I've been running the gcc testsuite remotely which involves establishing ssh
connection, running the test, returning the results, and terminating the ssh
connection. The termination of the ssh connection results in a SIGCHLD being
sent to the parent sshd process as the child goes away. Things proceed normally
as scores of connections come up and go away. However, eventually the
situation arises where sigacthandler for the process detects that it's in a
critical section so will defer the signal processing.
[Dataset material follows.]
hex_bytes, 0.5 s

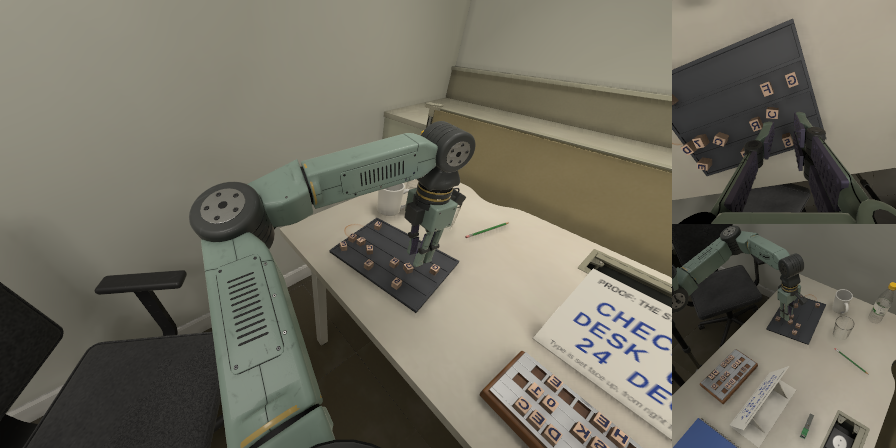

This involves
take_deferred_signal() being called as part of the do_exit_critical()
processing.
What I'm seeing is that take_deferred_signal() will issue a sigresend syscall
with sig=18, siginfo=NULL, and mask={0,0,0,0}. The syscall results in the
t_sig_check flag being set such that we do post_syscall() which will then check
for pending signals. In post_syscall() ISSIG_PENDING returns '18' so we then
call issig_forreal(). This in turn calls fsig() which examines the mask sent as
part of the sigresend syscall. As this is zero we have issig_forreal()
returning false which means psig() is not called and no signal reaches the sshd
parent. The end result is that we start accumulating defunct processes.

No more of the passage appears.